- The FDA recently announced approval for a drug combination that helps treat a specific form of prostate cancer.
- Experts say that the increased use of specific treatments related to a person’s genetics is an important development.
- The drug combo helped reduce risk of death or disease progression by 34%
The US Food and Drug Administration (FDA) announced in May that
That diagnosis of BRCA-mutated metastatic castration-resistant prostate cancer, is one where the tumor or tumors are growing even after a patient’s testosterone levels have been drastically reduced. It is impacted by a genetic mutation that changes its growth.
Castration, in this context, means reducing a patient’s level of testosterone via methods like surgery or medication, known as androgen deprivation therapy (ADT).
Merck collaborated with AstraZeneca on the project.
A study from Merck published in 2022 found that the drug combo reduced risk of death or disease progression of 34% and an average progression free survival period of more than two years.
In addition to olaparib, the two other medications to be used in this particular approved combination are prednisone and abiraterone.
They are already known to be beneficial in treating prostate cancer.
Dr. David Shusterman of New York Urology says that this approval is proof that the slow going nature of cancer research is continuing to provide specific treatments based on genetic testing.
“The genetics research is now starting to bear fruit. And it takes a long time to bear fruit because this medicine was first developed many years ago and just took a long time to go through the testing process…that really foreshadows additional treatments based on genetic mutations that may have yet to be identified, and may be identified soon.”
Alexandre Chan, PharmD, MPH, professor of clinical pharmacy at the School of Pharmacy & Pharmaceutical Sciences at University of California, Irvine is similarly excited about the prospect of this combination of medications being better understood and implemented.
“I think that’s good news for patients, in the sense that there are additional therapies that we can use at first line and [they] have demonstrated that if you have the proper mutations, you get much better progression free and also overall survival.”
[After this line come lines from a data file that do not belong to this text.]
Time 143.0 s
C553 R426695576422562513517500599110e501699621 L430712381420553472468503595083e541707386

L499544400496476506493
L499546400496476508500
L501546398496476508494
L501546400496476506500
Recent research has highlighted that the average prognosis for someone who is undergoing treatment with this particular diagnosis is around three years.
Shusterman says that it’s important to understand that treatments like the one offered by this FDA approval are more focused on quality of life and disease progression than they are about curing the condition.
“The problem is that once we deprive people of that androgen, prostate cancer, in almost all scenarios after about two years, develops a loop that can overcome the low T [testosterone].”
According to Shusterman, the goal in these sorts of scenarios is to prolong a person’s life so that it isn’t the cancer that ultimately leads to their death.
“What we’re looking for with this new medicine is to extend people’s life with additional treatments based on the genetics of cancer cells. It’s a very cool field, where we’re using genetics of cancer to improve patients’ quantity of life with medication.”
In the study that triggered the FDA’s latest approval, patients did still have to manage side effects with 48% of participants reporting having anemia. Other common side effects included diarrhea, fatigue, and nausea.
Still, Chan says that the relative tolerability of this combination of drugs is a good sign for both patients and practitioners looking to see if it could be a good treatment option.
“Certainly this side effect profile is better than chemotherapy. Because if we’re giving chemotherapy to these patients of course it’s likely they’ll get even more toxicities and more side effects.”
With approvals like this one from the FDA, the natural question is: what next? How can treatments and research focused on genetic mutations continue to develop?
For Shusterman, ongoing cancer research that looks specifically at genetic mutations is important because it allows for treatments that are more specific to the patient.
“Ideally, we’ll be able to identify cancer cells and their genetics quicker and target the therapy much quicker, Hopefully, with a lot less set effects than what we have currently available.”
In Chan’s case, both as a practitioner and an educator, his hope is that research looking into genetics and their connections to treatment can allow for earlier interventions, especially if patients with a BRCA mutation are identified sooner.
“I think what they’re doing right now is completely understandable, and it makes sense, and is great for those patients because it’s a huge unmet need at this point in time. But I would be very curious, how that would actually help us, along the way, for earlier patients who have earlier diseases.”